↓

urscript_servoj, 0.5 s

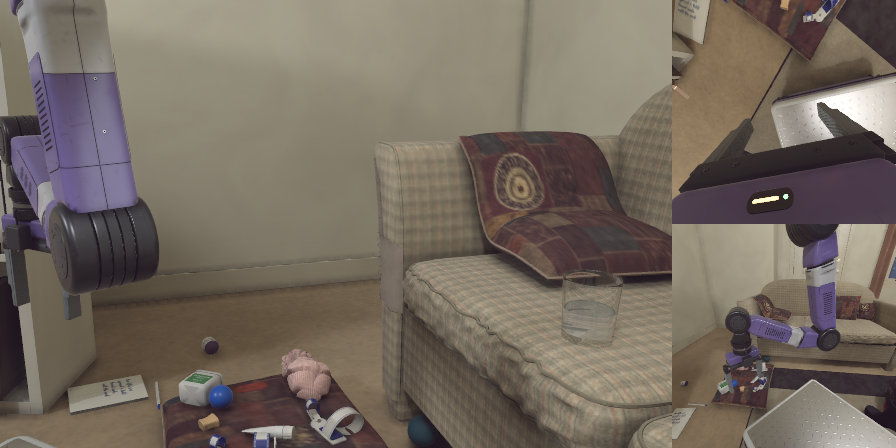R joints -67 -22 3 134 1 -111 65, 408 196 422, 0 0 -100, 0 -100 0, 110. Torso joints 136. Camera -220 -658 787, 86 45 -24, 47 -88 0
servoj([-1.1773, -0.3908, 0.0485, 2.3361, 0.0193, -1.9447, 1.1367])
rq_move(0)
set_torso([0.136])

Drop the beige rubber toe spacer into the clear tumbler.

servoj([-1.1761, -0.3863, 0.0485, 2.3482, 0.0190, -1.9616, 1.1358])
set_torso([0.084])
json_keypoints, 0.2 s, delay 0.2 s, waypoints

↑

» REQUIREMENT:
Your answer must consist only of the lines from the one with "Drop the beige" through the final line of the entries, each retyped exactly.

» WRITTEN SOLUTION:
Drop the beige rubber toe spacer into the clear tumbler.

servoj([-1.1761, -0.3863, 0.0485, 2.3482, 0.0190, -1.9616, 1.1358])
set_torso([0.084])
json_keypoints, 0.2 s, delay 0.2 s, waypoints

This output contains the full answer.